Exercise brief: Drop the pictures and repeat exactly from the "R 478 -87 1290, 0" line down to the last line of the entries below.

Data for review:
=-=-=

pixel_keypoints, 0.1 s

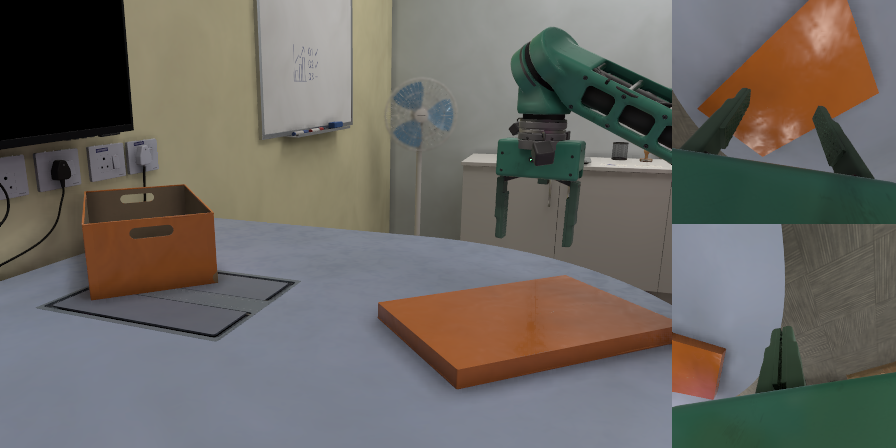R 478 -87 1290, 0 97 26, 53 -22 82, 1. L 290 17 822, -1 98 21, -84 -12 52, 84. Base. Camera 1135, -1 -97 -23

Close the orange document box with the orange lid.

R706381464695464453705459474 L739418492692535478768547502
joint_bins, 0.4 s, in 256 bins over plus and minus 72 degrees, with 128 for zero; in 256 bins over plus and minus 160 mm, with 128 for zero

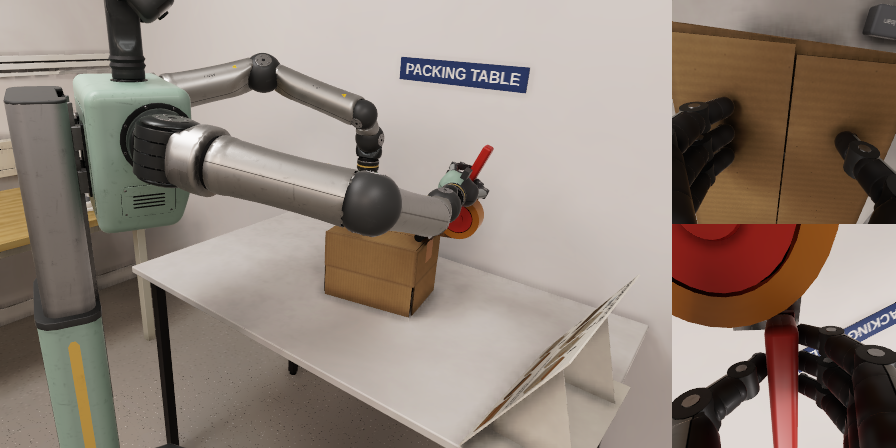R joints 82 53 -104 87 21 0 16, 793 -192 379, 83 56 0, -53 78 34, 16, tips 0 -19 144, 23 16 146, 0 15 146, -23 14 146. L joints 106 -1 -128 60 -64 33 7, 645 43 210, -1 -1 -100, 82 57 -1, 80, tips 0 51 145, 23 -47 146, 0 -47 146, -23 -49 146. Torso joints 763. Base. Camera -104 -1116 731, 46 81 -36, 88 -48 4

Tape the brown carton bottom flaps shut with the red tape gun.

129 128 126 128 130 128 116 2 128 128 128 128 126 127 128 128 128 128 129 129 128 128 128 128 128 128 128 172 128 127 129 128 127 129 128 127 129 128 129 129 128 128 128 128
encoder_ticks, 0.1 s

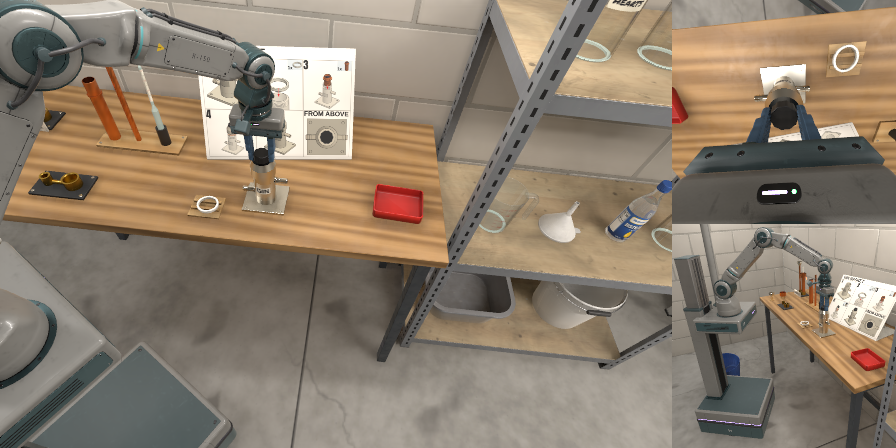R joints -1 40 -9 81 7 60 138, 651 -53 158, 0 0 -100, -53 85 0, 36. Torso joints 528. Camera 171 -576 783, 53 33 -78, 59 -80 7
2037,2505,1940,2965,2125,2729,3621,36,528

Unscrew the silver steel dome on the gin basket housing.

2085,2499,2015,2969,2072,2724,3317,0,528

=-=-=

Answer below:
R 478 -87 1290, 0 97 26, 53 -22 82, 1. L 290 17 822, -1 98 21, -84 -12 52, 84. Base. Camera 1135, -1 -97 -23

Close the orange document box with the orange lid.

R706381464695464453705459474 L739418492692535478768547502
joint_bins, 0.4 s, in 256 bins over plus and minus 72 degrees, with 128 for zero; in 256 bins over plus and minus 160 mm, with 128 for zero

R joints 82 53 -104 87 21 0 16, 793 -192 379, 83 56 0, -53 78 34, 16, tips 0 -19 144, 23 16 146, 0 15 146, -23 14 146. L joints 106 -1 -128 60 -64 33 7, 645 43 210, -1 -1 -100, 82 57 -1, 80, tips 0 51 145, 23 -47 146, 0 -47 146, -23 -49 146. Torso joints 763. Base. Camera -104 -1116 731, 46 81 -36, 88 -48 4

Tape the brown carton bottom flaps shut with the red tape gun.

129 128 126 128 130 128 116 2 128 128 128 128 126 127 128 128 128 128 129 129 128 128 128 128 128 128 128 172 128 127 129 128 127 129 128 127 129 128 129 129 128 128 128 128
encoder_ticks, 0.1 s

R joints -1 40 -9 81 7 60 138, 651 -53 158, 0 0 -100, -53 85 0, 36. Torso joints 528. Camera 171 -576 783, 53 33 -78, 59 -80 7
2037,2505,1940,2965,2125,2729,3621,36,528

Unscrew the silver steel dome on the gin basket housing.

2085,2499,2015,2969,2072,2724,3317,0,528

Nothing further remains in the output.